Bem, se houver mesmo algum tipo de vida marciana, há grandes possibilidades de que a destruamos, ou a prejudiquemos irremediavelmente. É que seres humanos carregam algumas formas de vida microscópica em seus próprios corpos, o que poderia contaminar outros seres nativos do Planeta Vermelho, se existirem. Também pode tornar impossível descobrir mais tarde se algum micróbio encontrado em Marte é de origem marciana ou terrestre.

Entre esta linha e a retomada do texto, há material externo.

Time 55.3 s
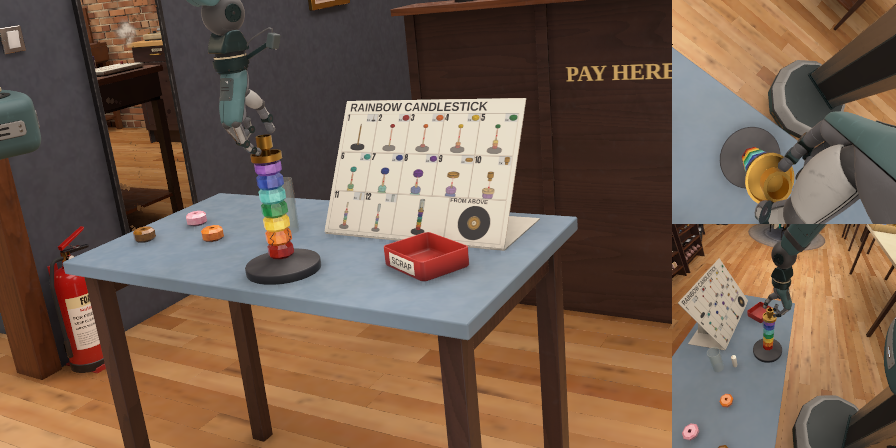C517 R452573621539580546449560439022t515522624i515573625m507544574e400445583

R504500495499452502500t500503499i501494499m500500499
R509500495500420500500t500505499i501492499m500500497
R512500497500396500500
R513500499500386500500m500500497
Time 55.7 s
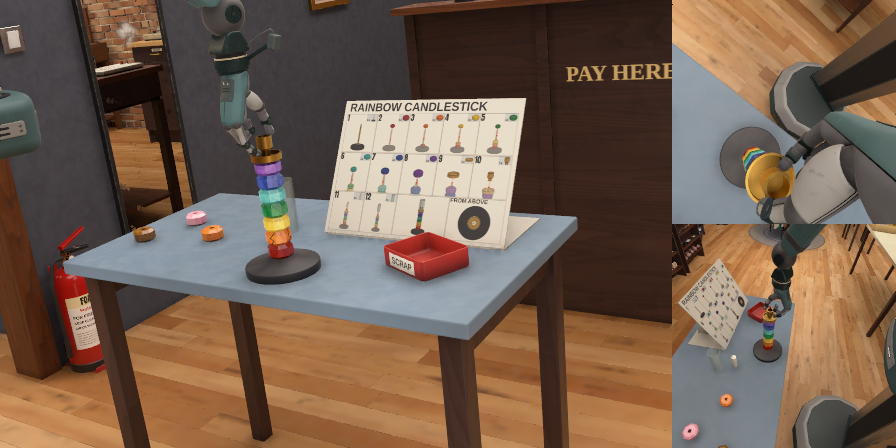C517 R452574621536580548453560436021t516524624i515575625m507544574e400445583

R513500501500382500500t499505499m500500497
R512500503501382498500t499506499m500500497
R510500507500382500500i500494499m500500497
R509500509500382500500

Espera-se que a missão Mars 2020 traga à Terra amostras de Marte no início da década de 2030, com todo o trabalho de coleta feito por robôs esterilizados. Embora essas missões também apresentem certo risco de contaminação, existem protocolos rigorosos para ajudar a minimizar as chances. Esses protocolos foram apresentados pelo Tratado do Espaço Exterior em 1967 e devem ser seguidos por qualquer entidade da indústria espacial, seja governamental ou não governamental. Será que podemos ter certeza de que, se forçarmos a exploração em um período tão curto de tempo, as arestas não deixarão de ser aparadas - ou seja, os padrões não serão deixados de lado?

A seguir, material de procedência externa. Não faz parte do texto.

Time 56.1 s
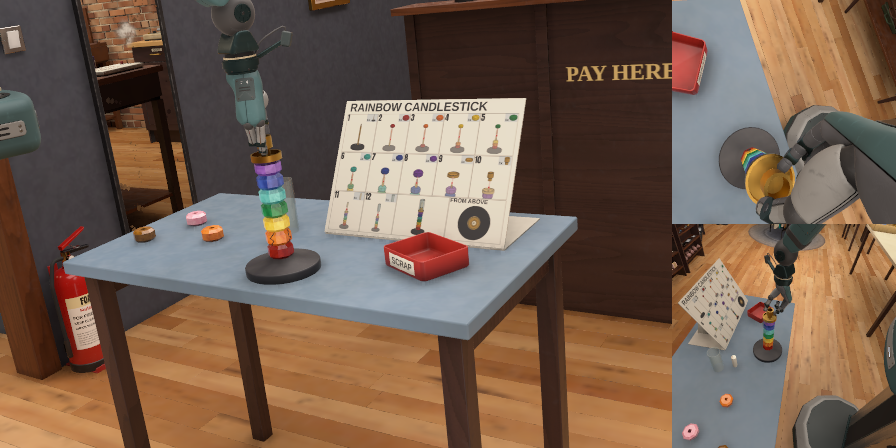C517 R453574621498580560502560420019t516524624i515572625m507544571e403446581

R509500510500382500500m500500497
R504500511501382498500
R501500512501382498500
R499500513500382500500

De acordo com Rolfe, a SpaceX deveria ter uma política clara em seu site sobre suas preocupações com a proteção planetária. Mas não é esse o caso. Portanto, embora seja possível que a empresa tenha nos bastidores um plano rigoroso nesse sentido, o conteúdo voltado para o público parece sugerir que ultrapassar os limites da exploração humana é mais importante do que as consequências dessa exploração. “Espero que a SpaceX esteja pensando tanto nisso quanto em seus veículos de lançamento, e gostaria que isso se tornasse uma prioridade para a empresa”, diz a pesquisadora.

Musk, no entanto, não demonstra essa preocupação — ao menos publicamente. Ele afirmou durante a última apresentação do Starship que não acredita que "algumas bactérias da Terra possam migrar a Marte" e "se houver alguma vida [em Marte], será muito subterrânea". Mas, ao mesmo tempo, diz que podemos escavar o solo marciano para que humanos possam se abrigar nos subterrâneos e se proteger da radiação.

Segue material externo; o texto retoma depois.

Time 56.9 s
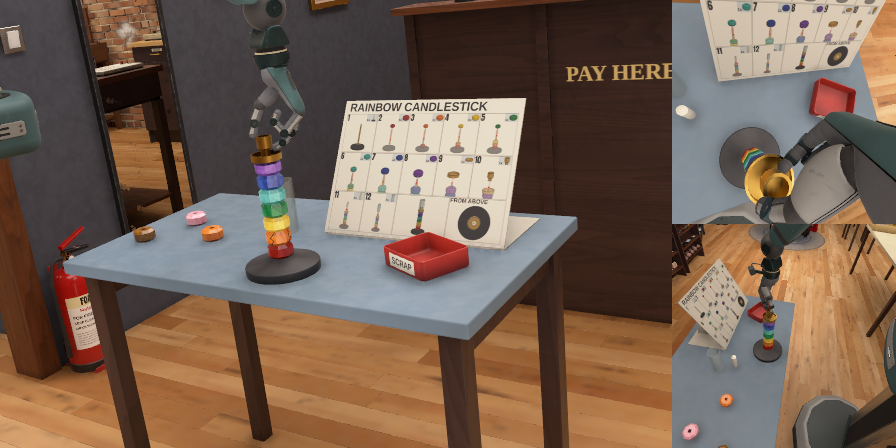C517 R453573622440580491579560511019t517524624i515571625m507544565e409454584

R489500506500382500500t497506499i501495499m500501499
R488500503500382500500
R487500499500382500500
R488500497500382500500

Carl Sagan nos alertou na série Cosmos, de 1980, contra a nossa tendência para o antropocentrismo - a ideia de que a humanidade é o centro do universo e que as demais espécies e tudo mais existem para servi-nos. No capítulo Os Segredos de Marte, Sagan disse: “Se existe vida em Marte, eu acho que não deveríamos fazer nada com este planeta, mesmo que os marcianos sejam apenas micróbios”. Bom, fica a reflexão!